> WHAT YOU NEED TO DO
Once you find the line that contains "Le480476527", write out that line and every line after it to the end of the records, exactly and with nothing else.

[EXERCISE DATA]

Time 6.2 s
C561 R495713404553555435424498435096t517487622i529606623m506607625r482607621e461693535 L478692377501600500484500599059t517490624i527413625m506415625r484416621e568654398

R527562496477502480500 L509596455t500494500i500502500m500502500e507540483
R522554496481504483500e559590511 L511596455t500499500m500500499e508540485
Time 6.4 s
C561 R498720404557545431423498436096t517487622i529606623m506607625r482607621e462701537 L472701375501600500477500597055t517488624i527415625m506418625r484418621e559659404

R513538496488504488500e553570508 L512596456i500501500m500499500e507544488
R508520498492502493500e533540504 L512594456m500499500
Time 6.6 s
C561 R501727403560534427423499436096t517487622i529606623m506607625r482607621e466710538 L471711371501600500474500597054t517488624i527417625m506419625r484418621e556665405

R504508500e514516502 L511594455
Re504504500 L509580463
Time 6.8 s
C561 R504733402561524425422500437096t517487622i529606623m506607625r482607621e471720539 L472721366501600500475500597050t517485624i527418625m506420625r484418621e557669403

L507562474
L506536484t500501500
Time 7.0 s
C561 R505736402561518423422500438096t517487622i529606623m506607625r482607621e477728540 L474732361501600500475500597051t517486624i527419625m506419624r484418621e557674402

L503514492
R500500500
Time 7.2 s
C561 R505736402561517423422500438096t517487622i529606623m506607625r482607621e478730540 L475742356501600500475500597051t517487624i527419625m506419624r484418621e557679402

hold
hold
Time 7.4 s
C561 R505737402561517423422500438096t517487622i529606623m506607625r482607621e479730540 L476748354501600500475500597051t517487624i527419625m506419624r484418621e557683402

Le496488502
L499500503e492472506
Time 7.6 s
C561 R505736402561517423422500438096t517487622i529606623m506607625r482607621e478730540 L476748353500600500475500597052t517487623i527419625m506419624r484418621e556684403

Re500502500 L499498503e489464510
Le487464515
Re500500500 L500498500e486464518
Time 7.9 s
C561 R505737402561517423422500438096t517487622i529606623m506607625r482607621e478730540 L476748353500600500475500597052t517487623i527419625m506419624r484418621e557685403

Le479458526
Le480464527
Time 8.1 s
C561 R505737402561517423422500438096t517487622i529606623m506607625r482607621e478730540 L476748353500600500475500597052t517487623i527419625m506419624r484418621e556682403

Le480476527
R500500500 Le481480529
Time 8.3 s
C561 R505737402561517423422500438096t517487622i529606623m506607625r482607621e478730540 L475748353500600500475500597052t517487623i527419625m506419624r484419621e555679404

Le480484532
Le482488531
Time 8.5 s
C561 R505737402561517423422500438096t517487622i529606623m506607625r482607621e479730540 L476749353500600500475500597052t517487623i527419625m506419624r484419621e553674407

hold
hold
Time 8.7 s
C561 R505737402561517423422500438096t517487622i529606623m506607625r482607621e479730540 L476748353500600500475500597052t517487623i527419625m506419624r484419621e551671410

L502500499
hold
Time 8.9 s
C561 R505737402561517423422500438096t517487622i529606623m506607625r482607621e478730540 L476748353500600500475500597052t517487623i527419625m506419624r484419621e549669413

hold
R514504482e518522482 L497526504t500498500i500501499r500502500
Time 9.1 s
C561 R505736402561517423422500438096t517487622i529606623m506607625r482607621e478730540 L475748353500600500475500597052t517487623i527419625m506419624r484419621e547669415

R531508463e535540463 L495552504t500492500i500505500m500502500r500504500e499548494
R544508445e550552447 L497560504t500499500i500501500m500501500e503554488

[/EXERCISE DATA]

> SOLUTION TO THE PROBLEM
Le480476527
R500500500 Le481480529
Time 8.3 s
C561 R505737402561517423422500438096t517487622i529606623m506607625r482607621e478730540 L475748353500600500475500597052t517487623i527419625m506419624r484419621e555679404

Le480484532
Le482488531
Time 8.5 s
C561 R505737402561517423422500438096t517487622i529606623m506607625r482607621e479730540 L476749353500600500475500597052t517487623i527419625m506419624r484419621e553674407

hold
hold
Time 8.7 s
C561 R505737402561517423422500438096t517487622i529606623m506607625r482607621e479730540 L476748353500600500475500597052t517487623i527419625m506419624r484419621e551671410

L502500499
hold
Time 8.9 s
C561 R505737402561517423422500438096t517487622i529606623m506607625r482607621e478730540 L476748353500600500475500597052t517487623i527419625m506419624r484419621e549669413

hold
R514504482e518522482 L497526504t500498500i500501499r500502500
Time 9.1 s
C561 R505736402561517423422500438096t517487622i529606623m506607625r482607621e478730540 L475748353500600500475500597052t517487623i527419625m506419624r484419621e547669415

R531508463e535540463 L495552504t500492500i500505500m500502500r500504500e499548494
R544508445e550552447 L497560504t500499500i500501500m500501500e503554488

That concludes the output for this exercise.